Pay-by-phone becomes really powerful, though, when paired with a broader suite of parking changes. That was DOT's vision in a request for expressions of interest it put out last September. There, pay-by-phone would have been integrated with sensors embedded in the road to enable dynamic pricing of parking based on demand and automatic enforcement of parking laws. The system would even have enabled the city to crack down on placard abuse by taking some discretion away from human ticketing agents.

That integrated approach also how pay-by-phone is used abroad. In a January report on innovative parking policy in European cities put out by the Institute for Transportation and Development Policy, every single city used pay-by-phone as part of their toolkit.

The trick is that, politically, pay-by-phone can pave the way for other, less-popular innovations. "Pay-by-phone is also a good way to get political buy-in for introducing performance pricing," wrote ITDP in its report, "because it makes parking so much easier for drivers, who don’t need to look for coins or rush back to a meter when running late." People are willing to pay more if they get more, especially if the link is made clear.

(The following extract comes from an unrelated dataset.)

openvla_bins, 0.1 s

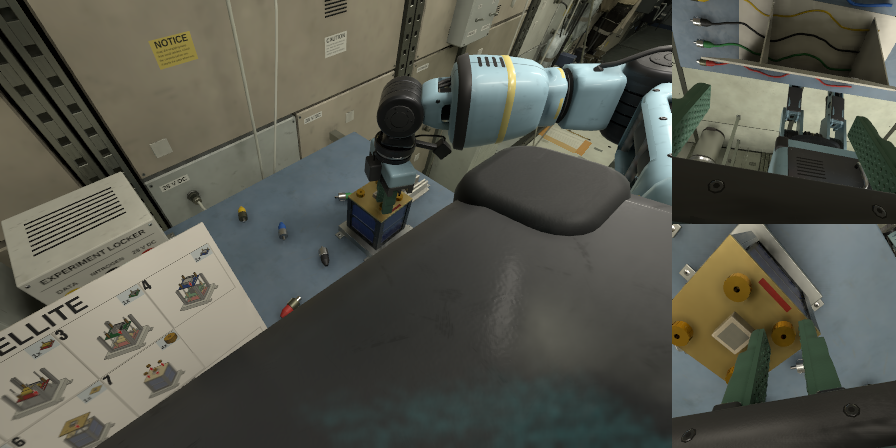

Pay-by-phone was an important part of San Francisco's pioneering SFPark system. American cities like Miami and Washington, D.C. are also embracing pay-by-phone. We're awaiting a response from DOT about whether pay-by-phone will eventually be part of a larger high-tech parking system for the city.

A small pilot like this one isn't the place to implement those wider-ranging changes -- right now, the goal is to make sure the technology works for the New York City context -- but it sets the stage for them. Keep an eye out.